It’s always good to talk to people who have come through major health issues like heart attacks or cancer and have taken the bull by the horns and made life style changes that will likely add years to their lives and a bonus of quality to go with it.

Then there are those who make the life style changes and assume that they are now bomb proof and have elevated their health profile to the point of not needing medical checkups. I shared in a post some time ago about a man who had colon cancer, at the time, 14 years prior to our speaking. They did a surgical resection of about 12 inches, chemo and radiation. When I spoke to him he had never been back to the oncologist and had not had a colonoscopy since the end of treatment.

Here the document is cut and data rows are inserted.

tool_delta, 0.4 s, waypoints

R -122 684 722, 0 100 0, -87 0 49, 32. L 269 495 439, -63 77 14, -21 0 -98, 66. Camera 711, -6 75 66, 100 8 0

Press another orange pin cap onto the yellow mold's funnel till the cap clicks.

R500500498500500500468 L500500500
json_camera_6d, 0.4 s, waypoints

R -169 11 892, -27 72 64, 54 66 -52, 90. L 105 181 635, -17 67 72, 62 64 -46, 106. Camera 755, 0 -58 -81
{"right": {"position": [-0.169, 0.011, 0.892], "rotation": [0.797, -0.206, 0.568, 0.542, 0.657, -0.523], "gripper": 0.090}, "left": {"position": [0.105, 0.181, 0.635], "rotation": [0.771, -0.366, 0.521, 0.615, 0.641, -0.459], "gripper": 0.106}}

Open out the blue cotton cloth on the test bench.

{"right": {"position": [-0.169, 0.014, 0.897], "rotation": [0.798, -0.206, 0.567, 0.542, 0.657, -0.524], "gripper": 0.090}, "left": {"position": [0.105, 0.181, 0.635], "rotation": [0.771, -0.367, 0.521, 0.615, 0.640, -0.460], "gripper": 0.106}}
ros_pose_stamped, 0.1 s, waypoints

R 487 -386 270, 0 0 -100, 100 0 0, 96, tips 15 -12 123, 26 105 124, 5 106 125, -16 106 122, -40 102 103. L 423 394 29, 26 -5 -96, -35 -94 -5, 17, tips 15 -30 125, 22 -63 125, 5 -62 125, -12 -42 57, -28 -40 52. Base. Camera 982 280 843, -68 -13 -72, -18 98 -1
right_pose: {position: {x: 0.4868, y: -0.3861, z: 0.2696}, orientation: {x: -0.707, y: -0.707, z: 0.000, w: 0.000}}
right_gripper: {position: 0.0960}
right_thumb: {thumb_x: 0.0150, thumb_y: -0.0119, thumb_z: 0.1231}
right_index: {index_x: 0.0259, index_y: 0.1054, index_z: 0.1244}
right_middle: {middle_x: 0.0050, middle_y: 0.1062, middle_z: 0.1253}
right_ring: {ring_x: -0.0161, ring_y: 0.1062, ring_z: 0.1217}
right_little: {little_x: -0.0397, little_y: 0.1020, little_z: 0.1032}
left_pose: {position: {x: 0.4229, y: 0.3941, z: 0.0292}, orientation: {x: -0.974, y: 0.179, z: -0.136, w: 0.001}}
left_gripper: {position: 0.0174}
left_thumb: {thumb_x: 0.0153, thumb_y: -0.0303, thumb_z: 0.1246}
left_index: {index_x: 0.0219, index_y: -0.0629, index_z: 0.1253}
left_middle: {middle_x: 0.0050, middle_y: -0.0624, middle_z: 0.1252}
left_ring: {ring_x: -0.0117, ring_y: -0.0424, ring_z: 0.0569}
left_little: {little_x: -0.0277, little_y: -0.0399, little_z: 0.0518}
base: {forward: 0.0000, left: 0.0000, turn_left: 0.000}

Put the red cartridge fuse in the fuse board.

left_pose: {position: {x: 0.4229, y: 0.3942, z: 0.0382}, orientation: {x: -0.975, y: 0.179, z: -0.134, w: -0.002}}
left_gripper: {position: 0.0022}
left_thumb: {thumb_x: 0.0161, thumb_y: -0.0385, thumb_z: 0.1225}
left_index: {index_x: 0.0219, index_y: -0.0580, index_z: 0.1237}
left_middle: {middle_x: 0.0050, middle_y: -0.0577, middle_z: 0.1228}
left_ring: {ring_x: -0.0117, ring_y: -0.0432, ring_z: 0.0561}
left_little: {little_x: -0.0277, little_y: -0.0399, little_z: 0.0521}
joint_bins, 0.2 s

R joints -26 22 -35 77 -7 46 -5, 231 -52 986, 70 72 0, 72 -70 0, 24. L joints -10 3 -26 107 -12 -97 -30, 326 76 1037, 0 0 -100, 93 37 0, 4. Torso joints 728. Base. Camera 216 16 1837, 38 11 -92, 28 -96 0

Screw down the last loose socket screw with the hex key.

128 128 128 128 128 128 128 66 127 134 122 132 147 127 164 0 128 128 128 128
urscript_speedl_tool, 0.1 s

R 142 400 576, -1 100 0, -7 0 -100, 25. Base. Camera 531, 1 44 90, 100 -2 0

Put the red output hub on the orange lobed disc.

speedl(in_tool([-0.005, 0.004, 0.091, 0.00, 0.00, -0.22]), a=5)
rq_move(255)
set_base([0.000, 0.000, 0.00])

More recently I was talking to man who had suffered a heart attack about 5 years ago. He was very quick to point out that the whole thing had changed his life. He now ate the right things and had become a runner, running 8-10 miles a day and occasionally participating in marathons. When I asked him when his most recent stress test was, his answer was today. He painted a picture for himself that by running every day and surviving, he had moved beyond the need to have a medically monitored, imaged stress test as part of a post cardiac event followup.

This logic won’t win any points with life insurance underwriters since they jump all over the obvious given a chance. Yes, that 8 mile run is a stress test but it doesn’t tell you anything about potential new blockage that may be building. So, surviving his stress test may in fact mean that he is completely healthy and will never have a problem again. It might also mean that, by ignoring the medical facts that caused the first heart attack, he is just one 8 mile run away from the 2nd heart attack.

Being a runner (jogger/waddler) and always being fascinated by the guys that could really run fast, I have noticed over the years that those distance runners that have heart attacks while running don’t seem to have a very high survival rate. I’m just guessing, but I wonder if that has something to do with the attack happening when your heart is pumping hard to start with. Seems to this layman that it ought to cause more damage than if you are, say, sitting down with an average resting heart rate.

Bottom line. Lifestyle changes are to be praised. I always admire someone who has seized their life back by kicking obesity or diabetes or cancer. But life style changes should always be in combination with prudent medical followup. Underwriters will insist on it and you will thank yourself. If you find that you are right on track, it’s a great chance to share that with others and help them make healthy changes. If you find out something is sneaking back up on you, you just avoided ending a run in an ambulance.